The main difference is that MyHeritage and Ancestry each have their own software/programs to analyse the raw DNA test data, and their criteria for a match is different.
 The number of matches is not affected by which company you test with, it is a function of the size of the test database combined with the geographical spread of testers and their ancestors, as a New Zealander of UK origins for at least 10 generations, but with deeper Scandanavian/Western Europe ancestry, my match numbers were only a few hundred different between the two sites, both in the mid 15,000s.
 MyHeritage has been described as having looser matching criteria  and therefor more false matches than Ancestry, however I also find major match discrepancies with Ancestry, particularly with shared matches. If I match person B with shared match C, and I then check person C for shared matches it is nothing unusual to find person B is not listed.
 My most absurd result was a match with person B and C on Ancestry with B and C not a shared match, on MyHeritage they were a shared triangulated match which was not surprising as they were mother and daughter.
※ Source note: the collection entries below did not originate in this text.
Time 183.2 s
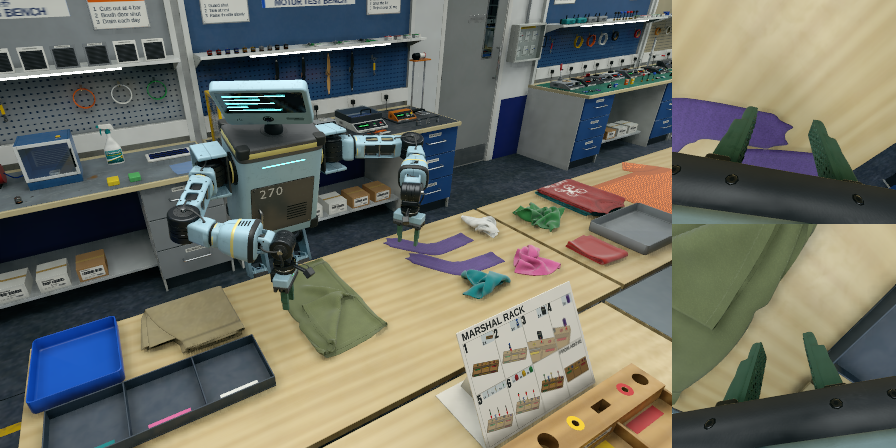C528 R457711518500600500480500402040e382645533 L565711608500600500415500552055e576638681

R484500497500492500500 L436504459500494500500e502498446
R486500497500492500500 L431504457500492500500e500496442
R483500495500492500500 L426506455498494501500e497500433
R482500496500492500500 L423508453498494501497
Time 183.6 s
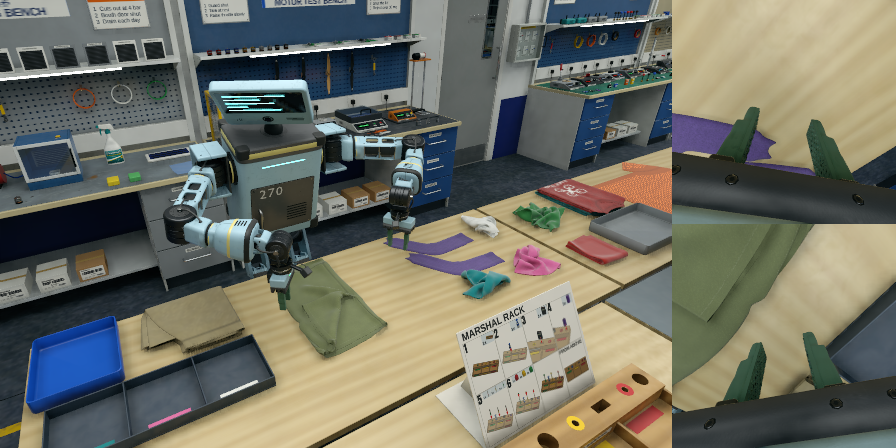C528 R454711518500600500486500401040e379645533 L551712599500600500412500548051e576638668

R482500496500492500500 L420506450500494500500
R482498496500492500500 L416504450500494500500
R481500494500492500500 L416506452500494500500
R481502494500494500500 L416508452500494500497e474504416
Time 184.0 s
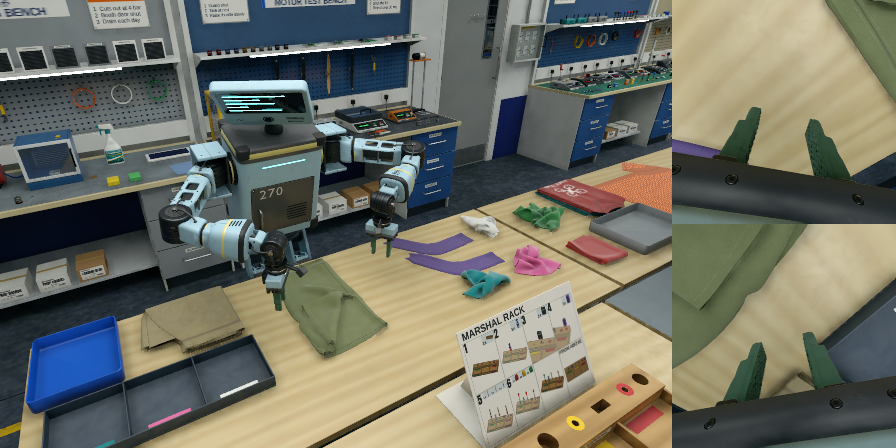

 We simply have to make the best of the data we have being aware that the reporting and analysis systems of the various companies differ and the accuracies of the results are overhyped.
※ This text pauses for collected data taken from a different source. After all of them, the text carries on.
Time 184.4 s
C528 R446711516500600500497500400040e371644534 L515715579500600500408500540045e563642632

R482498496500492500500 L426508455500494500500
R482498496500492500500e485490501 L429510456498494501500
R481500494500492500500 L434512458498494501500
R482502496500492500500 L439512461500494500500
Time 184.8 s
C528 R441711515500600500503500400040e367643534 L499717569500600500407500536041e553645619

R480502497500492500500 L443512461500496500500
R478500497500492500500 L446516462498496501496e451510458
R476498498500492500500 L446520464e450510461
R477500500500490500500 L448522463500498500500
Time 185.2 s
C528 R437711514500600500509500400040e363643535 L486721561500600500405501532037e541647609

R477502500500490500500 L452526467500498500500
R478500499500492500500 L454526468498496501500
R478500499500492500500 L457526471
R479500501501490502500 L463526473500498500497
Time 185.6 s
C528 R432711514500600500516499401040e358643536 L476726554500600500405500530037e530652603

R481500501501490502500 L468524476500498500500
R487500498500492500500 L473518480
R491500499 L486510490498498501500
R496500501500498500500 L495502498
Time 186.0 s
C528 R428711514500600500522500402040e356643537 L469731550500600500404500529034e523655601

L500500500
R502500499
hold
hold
 It pays to keep in mind that the smaller the cM matche(s), their is a much higher rate of false matches, with figures given of 50-60% false matches at a 7cM level.
 With an ancestor from the 1600's shared cM values should be low and approached with caution, for my part I'm pleased to find them as it's nice to know that the DNA results are consistent with the researched tree, but it is important to keep in mind the limitations in the current tests and reported results.
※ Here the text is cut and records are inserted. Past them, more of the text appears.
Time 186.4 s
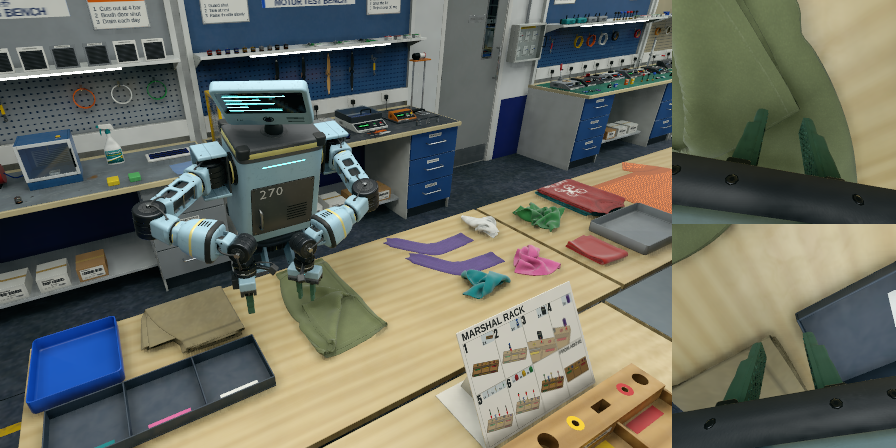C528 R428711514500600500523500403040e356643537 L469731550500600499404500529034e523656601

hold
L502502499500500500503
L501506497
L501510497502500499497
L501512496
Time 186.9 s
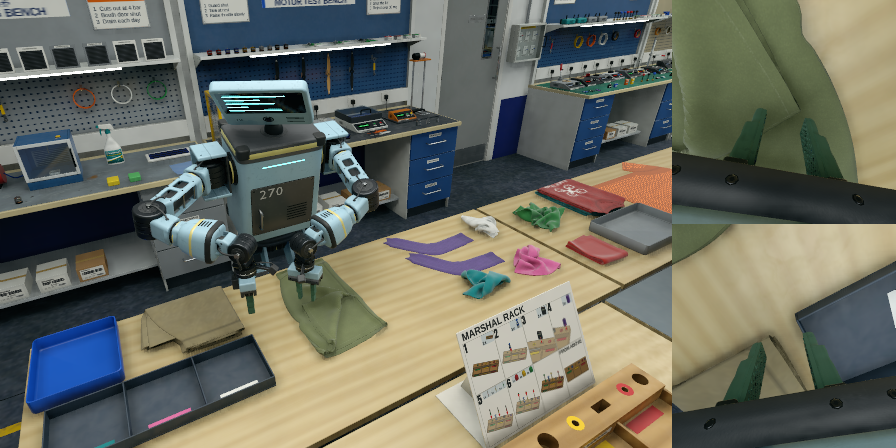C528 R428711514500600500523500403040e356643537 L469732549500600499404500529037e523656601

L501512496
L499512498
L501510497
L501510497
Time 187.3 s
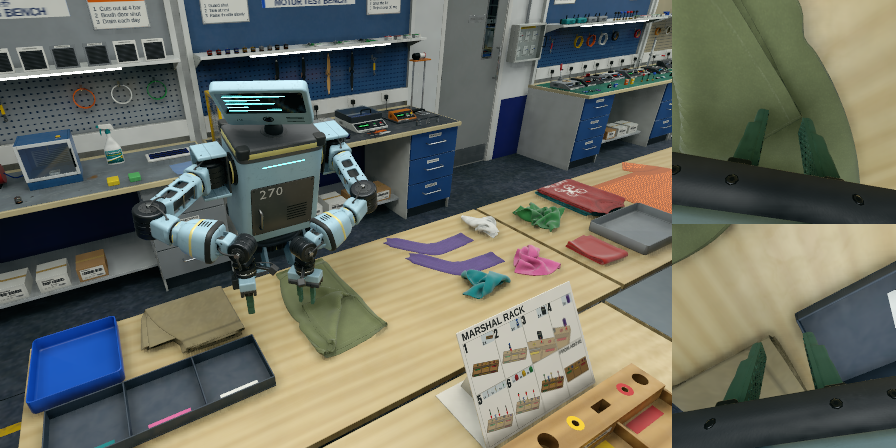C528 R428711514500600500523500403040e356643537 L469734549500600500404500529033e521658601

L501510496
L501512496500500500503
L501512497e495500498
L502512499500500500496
 There are also sections of DNA on the tested Chromosomes that are widely shared across regions or populations and are not useful for genealogy as they as passed on  for a large number of generations.

Comments

Thanks for the examples and explanation Gary,  I see. Your post prompted me to read about Ancestry’s algorithm TIMBER.  MatchB’s shared matches may have been filtered by TIMBER.  Question is….erroneously?   

TIMBER is used to filter identical segments that may not have a recent common ancestor due to commonality within a community.  The fact that MatchAs raw segment is 34.5cM and filtered segment is 22cM indicates that TIMBER may have played a roll here.

Certainly, this is an endogamic puritan/colonial population.  Possibly, TIMBER excessively filtered because it detected multiple paths to several of the ancestors on this line which is common in my maternal and paternal colonial lines.

Furthermore, what does TIMBER consider “recent” ?  Each match in this TG is a 7C1R to me, pretty far back for aDNA.

Because both matches have strong trees on this line to an identifiable MRCA, triangulate well at MyHeritage, and what I read about TIMBER occasionally over-filtering in cases of endogamy,  I think I can argue that this is a case of excessive filtering.  ???